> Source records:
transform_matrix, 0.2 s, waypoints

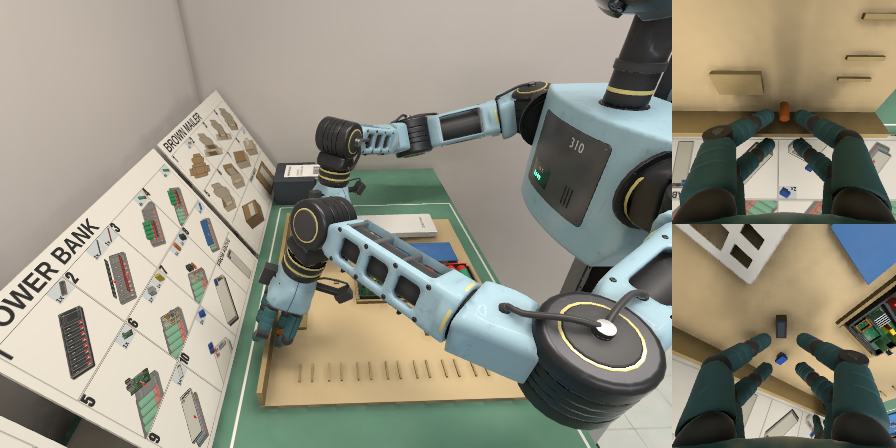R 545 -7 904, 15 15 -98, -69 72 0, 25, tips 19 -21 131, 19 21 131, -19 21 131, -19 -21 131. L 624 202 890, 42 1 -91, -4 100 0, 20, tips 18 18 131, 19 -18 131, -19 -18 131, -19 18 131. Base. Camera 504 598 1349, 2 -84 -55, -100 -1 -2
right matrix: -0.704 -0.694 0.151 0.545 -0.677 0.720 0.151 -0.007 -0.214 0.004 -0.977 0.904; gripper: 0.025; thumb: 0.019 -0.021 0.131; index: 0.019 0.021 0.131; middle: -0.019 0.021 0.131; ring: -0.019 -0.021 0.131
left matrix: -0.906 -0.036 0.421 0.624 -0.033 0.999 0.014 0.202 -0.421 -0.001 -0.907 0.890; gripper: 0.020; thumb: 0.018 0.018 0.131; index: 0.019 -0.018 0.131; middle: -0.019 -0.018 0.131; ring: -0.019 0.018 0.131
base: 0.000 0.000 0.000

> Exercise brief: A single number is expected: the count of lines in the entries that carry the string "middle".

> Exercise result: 2